А потом стало совсем не до раздумий, потому как пришел новый сезон. Он ворвался в пещеру ударом штормового ветра, по пути, походя, отшвырнув небрежно прислоненную к отверстию пещерного входа хитиновую заслонку, добрался до нас свирепым порывом морозного воздуха.

Ольга понеслась заново затыкать истекающую холодом дыру во внешний мир. А я поспешила помочь Александру с установкой печурки в палатку. Печечка была из тех, что делают наши умельцы: маленький металлический ящик с дверцей, внутри стальная чашечка не трехногой подставочке, под потолком печурки – хоботок капельницы, снаружи – краник, гибкий шланг, резервуар с горючим. Чашечку наполняют топливом, поджигают (сгорая, оно раскаляет чашечку), а когда жидкость совсем почти выгорит, приоткрывают краник, и горючее из резервуара, под своим весом, бежит до капельницы, срывается с нее капелькой, падает в чашечку, в ней испаряется-воспламеняется, а за ней спешит следующая капелька, и следующая… И частота работы капельницы, а значит и сила пламени в печи регулируется краником. Все просто, компактно и эффективно. Вот только установить, подвесить, распределить это изделие по обычной трехместной палатке, постаравшись при том занять минимум места, оказалось делом сложным. А еще эта проклятая труба, похоже, приспособленная к печи гением Незнакомца, никак не желала становиться на место.

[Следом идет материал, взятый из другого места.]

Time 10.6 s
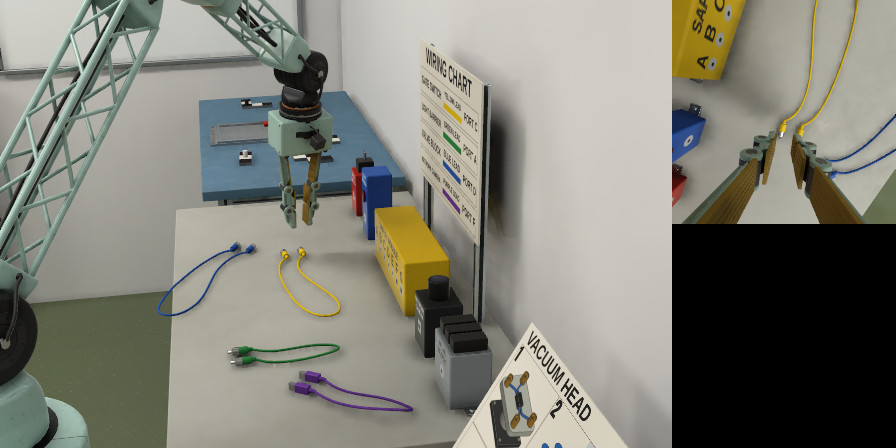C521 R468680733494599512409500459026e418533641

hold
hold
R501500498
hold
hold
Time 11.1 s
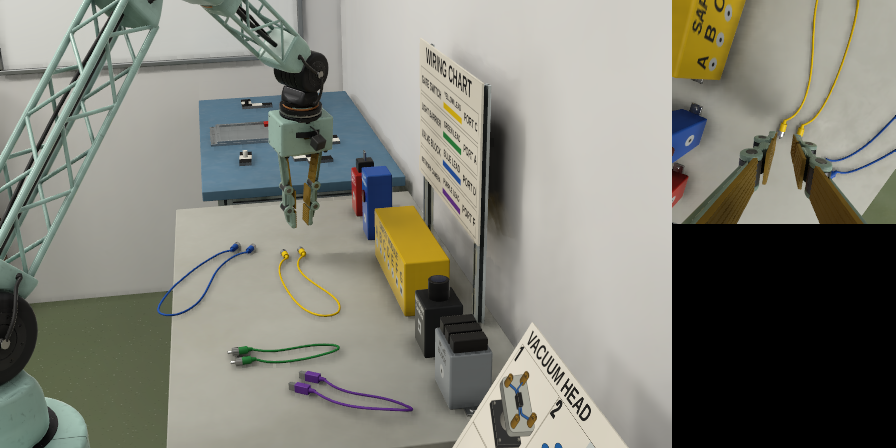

Теперь, все время от входа и вглубь пещеры, непрерывно тянуло полярным холодом, каменные стены, пол и потолок еще держали тепло, но и они стремительно остывали, и к тому времени, как мы отважились запустить печь, температура вокруг нас заметно упала – настолько, что морозцем начало пощипывать руки.

Ночь льда.

Да, Вы правы: это был день, точнее – утро. Но для нас, погребенных в пещерной тьме, окруженных заиндевелым камнем… (и воздух, пропитанный холодом) это была ночь. Для нас, погребенных в пещере, это была ночь. Ночь холода. Ночь морозов. Ночь льда.

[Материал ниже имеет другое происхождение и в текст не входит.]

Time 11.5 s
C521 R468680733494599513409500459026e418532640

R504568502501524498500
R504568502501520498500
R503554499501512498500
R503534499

Мы были разорены, без теплых вещей – почти раздеты. Больных мы упрятали в спальный мешок Незнакомца – единственное, что мы могли для них сделать. Печурка не справлялась. Она и не могла справиться. Стенки палатки дышали холодом, а печечка, вынужденная работать в предельном режиме, дымила из-под плохо подогнанных стыков; чад ел глаза, отравлял воздух, и без того испорченный дыханием пяти живых тел. А каждая струйка свежего воздух извне, несла с собой холод – космический холод.

ОН возвращался дважды. И каждый его приход был для нас новым мучением, с его появлением в палатку проникала новая волна… бесконечный мороз. Он возвращался дважды. Первый раз принес полный рюкзак внутреннего жира (топливо для печи). Второй – роскошную белую шкуру, огромную, как палатка, а с нею шкуру поменьше: мать и сосунок детеныш. Чуть легче стало, когда он накинул большую шкуру поверх палатки – удивительно, но распорки и растяжки выдержали, на наше счастье. Потом, он занес внутрь шкурку поменьше, бросил ее на пол, нам под ноги – все тряпки, что еще оставались внизу, тут же были превращены в накидки, плащи, балахоны. Недолгое облечение, а потом еще больший холод. На сколько ж морозно там было – вне пещеры, на открытых просторах под голубым небом? На сколько вообще может быть холодно на планете Земля? На самой холодной из альтернативных планет Земля?

Мы корчились дрожью под кучами тряпья, и каждый был сосредоточен на собственных мучениях. И вдруг, внезапно – как все плохое – Ольгин крик, обращенный к незнакомцу:

– Да сделайте же что-нибудь! Вы же можете!!!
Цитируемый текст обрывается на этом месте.